Ça y est, monsieur Etienne est
arrivé. En uniforme, s’il vous plaît ! Il paraît qu’il est capitaine. Je
dis cela parce que lui, il veut toujours que je l’appelle Etienne. Sans
monsieur. Il est tellement occupé par tout ça que en deux jours, je n’ai pas pu
lui parler seule. Il vient du monde à la maison et je suis allée faire mon
marché pour bien le recevoir.
Ça y est, j’ai pu lui parler à
monsieur Étienne, je lui ai dit pour la cache de Monsieur Marc dans la commode
et la cache de madame dans la lessiveuse. Il a été bien surpris, pas par la
cache de Madame où il n’y avait que de l’argent mais par celle où monsieur Marc
mettait ses comptes. Il a sifflé doucement en lisant cela. Il m’a un peu
expliqué mais je n’ai pas tout compris. Il m’a dit qu’il y avait des papiers
qui remettaient en cause les reproches faits à ses parents, que monsieur Marc
faisait passer de l’argent et des armes au maquis sous couvert de
collaboration.

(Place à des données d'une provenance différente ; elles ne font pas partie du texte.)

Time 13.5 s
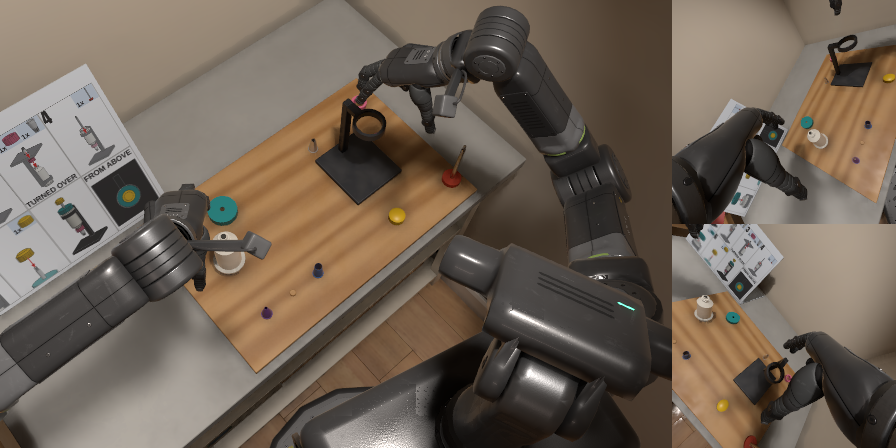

Et qu’on les avait accusés à tort. Il m’a dit qu’avec ces
papiers il allait pouvoir trouver des preuves et des témoignages. Après qu’il
m’a dit cela, il m’a dit de bien planquer la lessiveuse, que de cela il n’en
n’avait pas besoin maintenant mais qu’il fallait vérifier avec les contacts
qu’il avait. Il m’a fait beaucoup de peine quand il m’a
dit : « Père et Mère sont morts pour rien, ceux qui ont fait
cela ont été injustes. Moi-même, j’étais persuadé que mes parents collaboraient
ou faisaient du marché noir et je n’avais rien compris. »
Les policiers sont revenus, ils font
encore leur enquête pour savoir ce qui s’est passé. Qu’est-ce que je peux leur
dire, moi, j’y étais pas à la maison, je faisais que revenir. Monsieur Etienne,
lui, m’a dit qu’il allait vendre la maison d’Agen et même les propriétés. Il
m’a dit que mes parents pourraient acheter leur métairie, qu’ils seraient chez
eux. Il m’a demandé si je voulais revenir à la campagne. Je lui ai dit
qu’autant je préférais maintenant rester en ville même si je serais contente de
revoir la famille. Alors, il m’a dit une chose que je ne peux pas y croire
encore tout à fait. Il m’a dit que la petite maison de la rue Sentier – une
petite maison que monsieur louait à un couple sans enfants – était devenue
libre. Il m’a dit qu’il me la donnerait, que je me l’étais méritée. De toute
façon, je ne pourrai pas rester dans la grande maison, il ne veut pas la garder.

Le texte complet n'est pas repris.